Kuchenbaum BlätterDie Blätter fallen...
Die Blätter fallen...

Die Blätter fallen, fallen wie von weit, als welkten in den Himmeln ferne Gärten... Ein sehr nachdenkliches und spirituell angehauchtes Gedicht von Rainer Maria Rilke (1875–1926). Der Dichter neigt in vielen seiner Werke zu mystischen Anschauungen und tiefer Naturverbundenheit. Der Mensch als Teil der Natur, wird bei Rilke zu einer mystischen Erlebniswelt und wir können gemeinsam mit dem Dichter und mit dem folgenden kurzen Herbstgedicht in diese Welt der Ur-Erfahrung eintauchen.

∼ Herbstgedicht ∼
Die Blätter fallen, fallen wie von weit,
Als welkten in den Himmeln ferne Gärten;
Sie fallen mit verneinender Gebärde.

Und in den Nächten fällt die schwere Erde
Aus allen Sternen in die Einsamkeit.

Wir alle fallen. Diese Hand da fällt.
Und sieh dir andre an: es ist in allen.

Und doch ist Einer, welcher dieses Fallen
Unendlich sanft in seinen Händen hält.

Rainer Maria Rilke

Bevor wir uns einer Interpretation der Verse widmen, sei noch gesagt, dass dieses schöne Gedicht von Rilke schon etwas schwierig Auszudeuten ist.

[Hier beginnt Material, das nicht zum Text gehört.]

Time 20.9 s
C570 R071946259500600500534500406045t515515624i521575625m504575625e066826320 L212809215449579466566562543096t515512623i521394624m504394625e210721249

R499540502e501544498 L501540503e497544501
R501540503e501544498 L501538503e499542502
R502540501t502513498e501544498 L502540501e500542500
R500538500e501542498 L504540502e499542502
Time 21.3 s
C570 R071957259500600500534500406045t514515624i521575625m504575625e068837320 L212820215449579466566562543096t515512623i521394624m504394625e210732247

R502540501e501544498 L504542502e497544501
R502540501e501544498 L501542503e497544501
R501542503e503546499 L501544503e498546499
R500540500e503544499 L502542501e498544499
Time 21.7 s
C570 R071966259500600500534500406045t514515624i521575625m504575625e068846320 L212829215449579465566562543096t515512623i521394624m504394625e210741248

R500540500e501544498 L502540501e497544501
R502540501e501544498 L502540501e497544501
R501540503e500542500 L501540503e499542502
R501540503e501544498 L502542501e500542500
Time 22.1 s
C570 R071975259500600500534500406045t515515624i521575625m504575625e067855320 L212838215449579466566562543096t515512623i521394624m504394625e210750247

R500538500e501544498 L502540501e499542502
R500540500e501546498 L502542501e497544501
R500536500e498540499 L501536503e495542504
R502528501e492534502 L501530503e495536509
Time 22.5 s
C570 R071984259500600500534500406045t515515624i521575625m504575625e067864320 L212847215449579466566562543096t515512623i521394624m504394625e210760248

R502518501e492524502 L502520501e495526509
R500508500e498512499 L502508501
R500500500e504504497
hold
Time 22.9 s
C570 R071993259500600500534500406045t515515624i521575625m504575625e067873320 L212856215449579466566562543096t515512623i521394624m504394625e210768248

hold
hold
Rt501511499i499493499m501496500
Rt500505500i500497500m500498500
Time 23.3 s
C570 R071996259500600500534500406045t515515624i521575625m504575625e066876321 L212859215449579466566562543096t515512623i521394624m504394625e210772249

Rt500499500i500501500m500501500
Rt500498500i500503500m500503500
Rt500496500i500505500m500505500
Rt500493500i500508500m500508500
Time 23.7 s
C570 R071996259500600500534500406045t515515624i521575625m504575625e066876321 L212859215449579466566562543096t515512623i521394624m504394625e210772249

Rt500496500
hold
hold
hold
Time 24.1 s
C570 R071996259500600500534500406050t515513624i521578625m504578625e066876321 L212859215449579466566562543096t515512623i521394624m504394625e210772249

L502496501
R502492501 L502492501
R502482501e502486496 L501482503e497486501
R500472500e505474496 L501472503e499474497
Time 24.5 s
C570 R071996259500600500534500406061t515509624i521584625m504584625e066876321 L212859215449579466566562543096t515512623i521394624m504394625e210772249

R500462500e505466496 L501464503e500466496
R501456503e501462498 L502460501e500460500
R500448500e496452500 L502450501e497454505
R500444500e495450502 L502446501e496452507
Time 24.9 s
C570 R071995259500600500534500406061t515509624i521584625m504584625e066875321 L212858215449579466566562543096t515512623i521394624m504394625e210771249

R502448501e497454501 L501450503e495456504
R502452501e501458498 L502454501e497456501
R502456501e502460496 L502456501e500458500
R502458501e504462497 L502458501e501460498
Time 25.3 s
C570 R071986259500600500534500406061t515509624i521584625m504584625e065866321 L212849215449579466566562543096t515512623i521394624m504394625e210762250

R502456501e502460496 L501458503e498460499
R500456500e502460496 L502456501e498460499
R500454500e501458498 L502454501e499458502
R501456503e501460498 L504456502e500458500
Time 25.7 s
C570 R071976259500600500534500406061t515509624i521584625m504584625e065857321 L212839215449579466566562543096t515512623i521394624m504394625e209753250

Wenn wir für diese Zwecke ein Gedicht suchen (Schulunterricht), so mag Rilkes "Herbsttag", Friedrich Hebbels "Herbstbild"einfacher zu interpretieren sein, ebenso das kurze Herbstgedicht von Johannes Schlaf mit dem Titel "Herbstsonnenschein". Ebenfalls etwas melancholisch, wie Rilkes Herbstgedicht, sind die berühmten Verse von Friedrich Hölderlin: "Hälfte des Lebens".

Interpretation

Oben, in den einführenden Zeilen, wurde das „Einssein mit der Natur“ erwähnt und im Gedicht, spricht Rilke von "in den Himmeln ferne Gärten". Gärten sind Kulturland und keine reine Natur mehr. Diesen Unterschied wollen wir zunächst festhalten und in der Natur verbleiben.
An stürmischen, wie an stillen Herbsttagen, an denen die Blätter fallen, wird dem Menschen in der Einsamkeit vor allem der große Zeitzyklus der Jahreszeitenuhr gewahr. Die Zeitlichkeit prägt neben den sichtbaren Formen und Farben der dinglichen Welt, und deren Gerüchen und fühlbaren Naturgewalten, besonders im Herbst das Gefühl des Ausgesetztseins gegenüber dieser Zeit- und Naturgewalten.
Wer sich aber immer mehr als Teil dieser Zyklen und Welten verstehen lernt, der sieht sie mit zunehmender Lebenserfahrung nicht mehr als ein Gegenüber und schon gar nicht mehr als Lebensfeindlich, so wie die Natur sich durchaus zeigen kann.
Der Mensch fühlt sich als Teil der Natürlichkeit. In diese Welt taucht der Dichter ein und weist auf ein Gegenüber und das sind diese "ferne Gärten", welche wir durchaus als neue Daseinsqualität verstehen sollen, als einer Art veredelter Natur, in welche die meisten Menschen unserer Zeit hineingeboren wurden. Doch diese neue Qualität kann nur begriffen, ertastet und erlebt werden, wenn sie sich aus der wahren Erkenntnis der Ur-Natur heraus entwickelt. Zu dieser müssen wir erst zurück finden und völlig von dieser Kultur-Lebenswelt getrennt und verlassen sein, um unseren Ur-Kern des Lebens zu stärken. Von dieser Position heraus werden auch wir diese "fernen Gärten" einstmals erreichen. Mit diesen Gedankengängen lesen wir also die erste Strophe des Herbstgedichtes und dann die weiteren und werden diese Trennungsgedanken, welche die Verse immer wieder dominieren, im Herzen verstehen lernen.